- Marale Location in Honduras
- Coordinates: 14°55′0″N 87°2′6″W﻿ / ﻿14.91667°N 87.03500°W
- Country: Honduras
- Department: Francisco Morazán
- Founded: 1820
- Municipality: 1889

Area
- • Total: 476 km^{2} (184 sq mi)

Population (2015)
- • Total: 9,170
- • Density: 19/km^{2} (50/sq mi)

= Marale =

Marale is a municipality in the department of Francisco Morazán, Honduras.

==Location==
Marale is bordered on the north by the municipality of Yoro, south by the municipalities of El Porvenir and San Ignacio, to the east by the municipalities of Mangulile, Yocón and Orica, and west by the municipalities of Sulaco, Yorito and San José del Potrero.
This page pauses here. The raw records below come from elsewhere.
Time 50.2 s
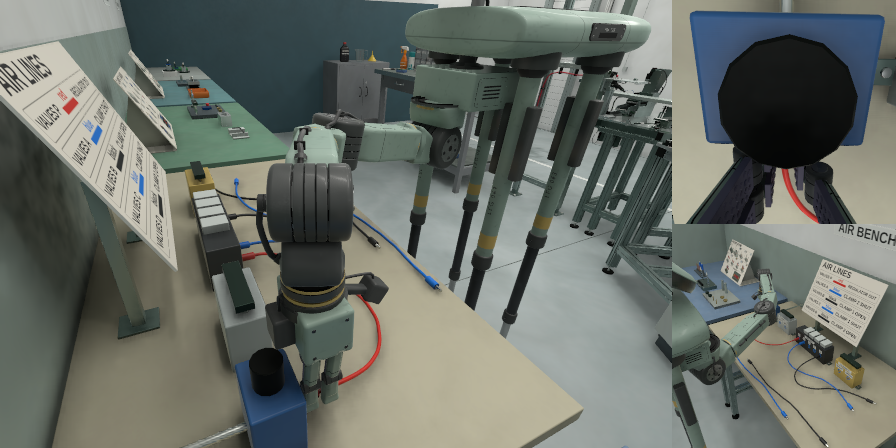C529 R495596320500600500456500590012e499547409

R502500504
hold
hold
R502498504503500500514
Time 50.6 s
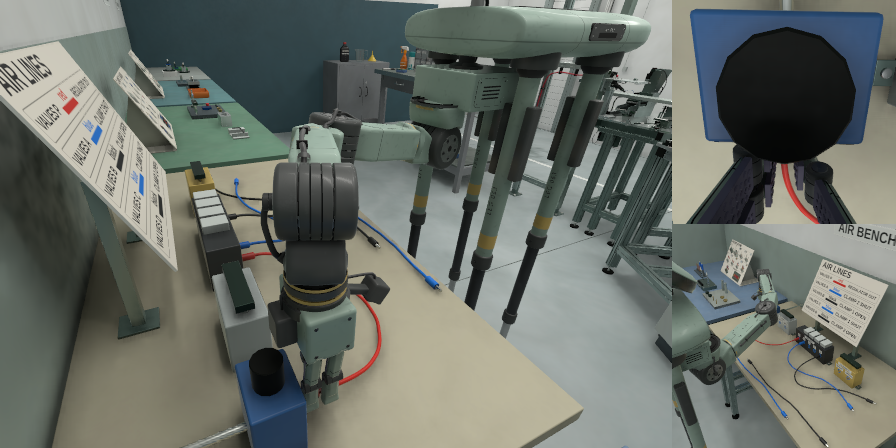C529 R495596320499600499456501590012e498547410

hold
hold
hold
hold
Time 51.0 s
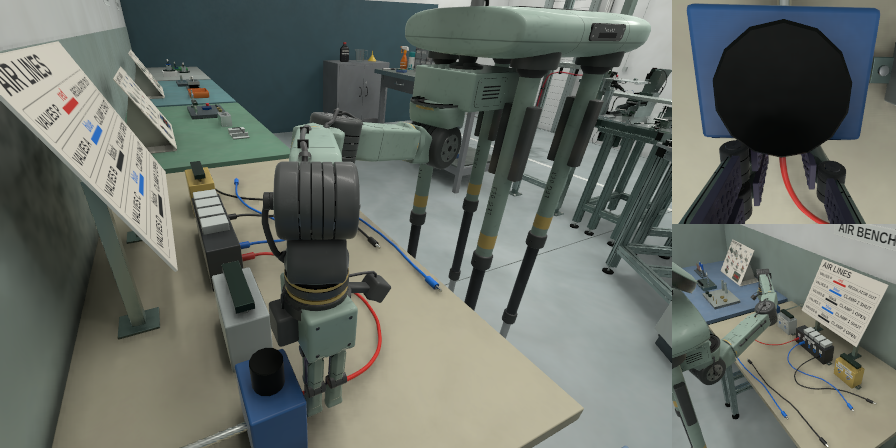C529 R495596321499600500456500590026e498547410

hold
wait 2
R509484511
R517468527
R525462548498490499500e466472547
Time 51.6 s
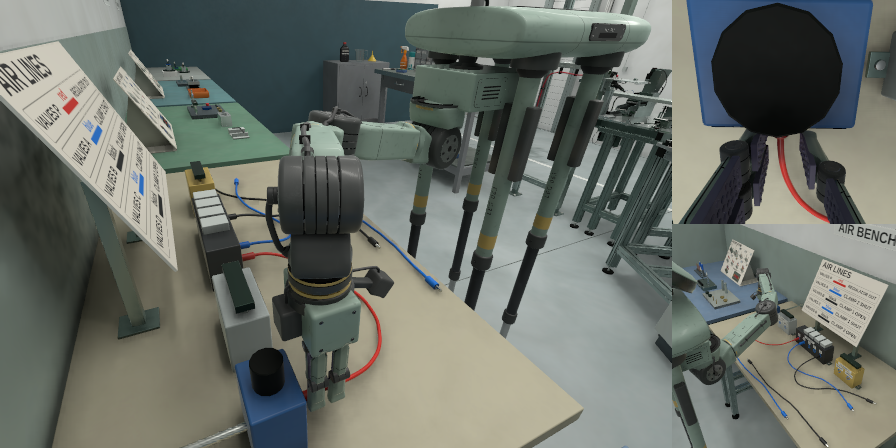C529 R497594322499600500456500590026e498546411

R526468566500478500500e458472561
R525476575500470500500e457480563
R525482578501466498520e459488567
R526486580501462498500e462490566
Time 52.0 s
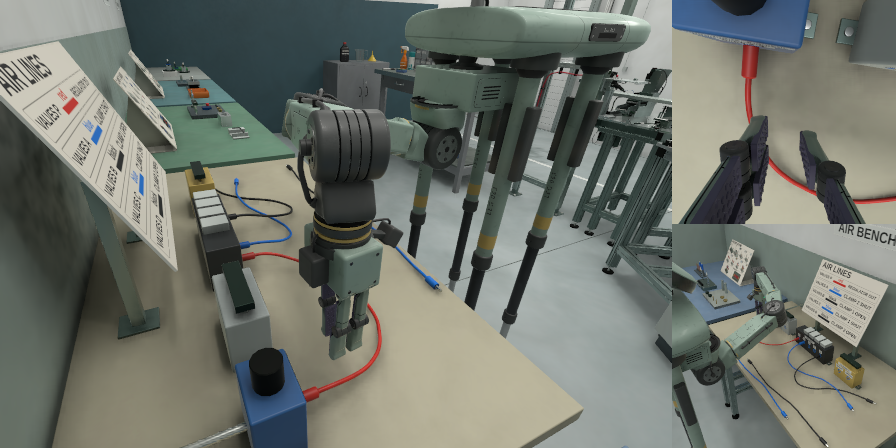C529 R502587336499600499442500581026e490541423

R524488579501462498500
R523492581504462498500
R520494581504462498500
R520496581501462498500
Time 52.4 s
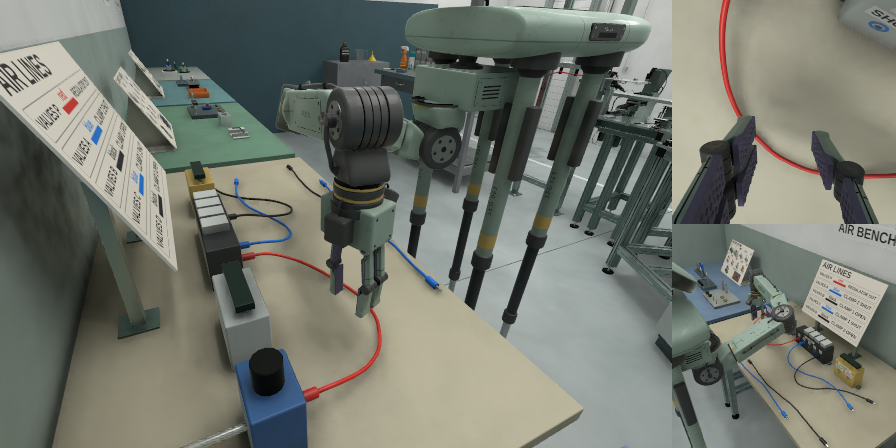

It is surrounded by several ranges of hills, known as El Portillo, La Loma de la Cruz and Mud Loma.

==History==
Marale was founded in 1820, and in 1889 became one of the municipalities of the Cedros District.

==Villages==
The municipality of Marale encompasses the following eleven villages:
- Marale (county seat)
- El Carrizal
- El Panal
- El Paraíso
- La Esperanza o El Cacao
- La Travesía
- Las Casitas
- Las Lagunas
- Los Naranjos
- Los Planes
- Río Abajo

==Economy==
The main source of livelihood in the parish is agriculture, especially the production of corn and beans.

==Culture==
The parish is mainly Roman Catholic.
The new year is marked with the celebration of La Feria, in honour of Cristo negro (Black Christ).